The RBI is scheduled to announce its bi-monthly monetary policy review on August 6 at the end of the three-day meeting -August 4-6 - of the Monetary Policy Committee (MPC).               

The RBI Governor-headed six-member MPC decides on the key policy rates. The panel had left the rates unchanged last time citing concerns on inflation.

“Higher commodity prices and rising global prices post the robust recovery in a few industrial countries will have implications on production costs. We expect the RBI to be in a wait-and-watch mode as it has limited elbow room to manoeuvre monetary policies,” opined Rumki Majumdar, Economist, Deloitte India.  Shriram Transport Finance Managing Director and CEO Umesh Revankar too said the central bank will keep the repo rate at the present level despite higher inflation.

“The rise in inflation is because of the fuel prices, which will get normalise (in sometime), and the inflation pressure will ease,”Revankar said.

The Reserve Bank, which mainly factors in the retail inflation while arriving at its monetary policy, has been mandated by the government to keep Consumer Price Index (CPI) based inflation at 4 per cent with a margin of 2 per cent on either



side.

Inflation ruled above the tolerance band during June-November 2020 and has again moved above the upper tolerance threshold in May and June 2021.
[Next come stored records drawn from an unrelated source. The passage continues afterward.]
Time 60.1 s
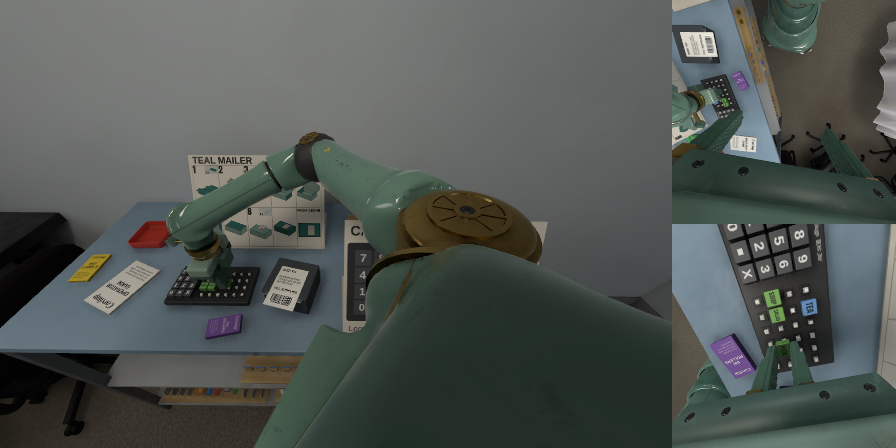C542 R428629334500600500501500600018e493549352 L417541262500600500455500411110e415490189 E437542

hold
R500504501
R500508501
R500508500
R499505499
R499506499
The sense is that inflation will persist at these elevated levels for some months before easing in the third quarter of 2021-22 when the kharif harvest arrives in markets, a recent RBI article said.

Ranen Banerjee, Leader - Economic Advisory Services, PwC India said that given the status quo stance taken by the US FOMC as well as other major monetary authorities with the inflation being viewed as transitory, “we can expect a similar status quo announcement by the MPC too”.
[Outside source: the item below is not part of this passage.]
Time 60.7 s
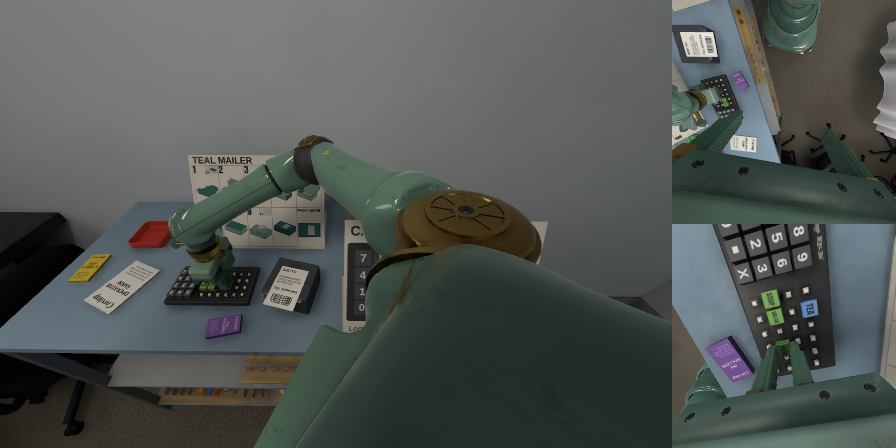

Growth concerns and weak demand conditions owing to impact of second wave of Covid on employment and declining labour force participation rate combined with nervousness of a possible third wave, puts constraints on any change in stance by the MPC, he said.

 Further, tranches of GSAPs and OMOs can be expected to keep the yield on G-Secs from rising as there is a constant upward pressure on it owing to higher borrowing programme of government and inflationary pressures, Banerjee said.

A BofA Global Research report said: “We expect the RBI MPC to look through the transitory hump in inflation and stick with a unanimous dovish pause in the upcoming August 6 policy.

The MPC is likely to revise up its FY22 average CPI inflation forecast slightly from the previous 5.1 per cent and flag potential upside risks.”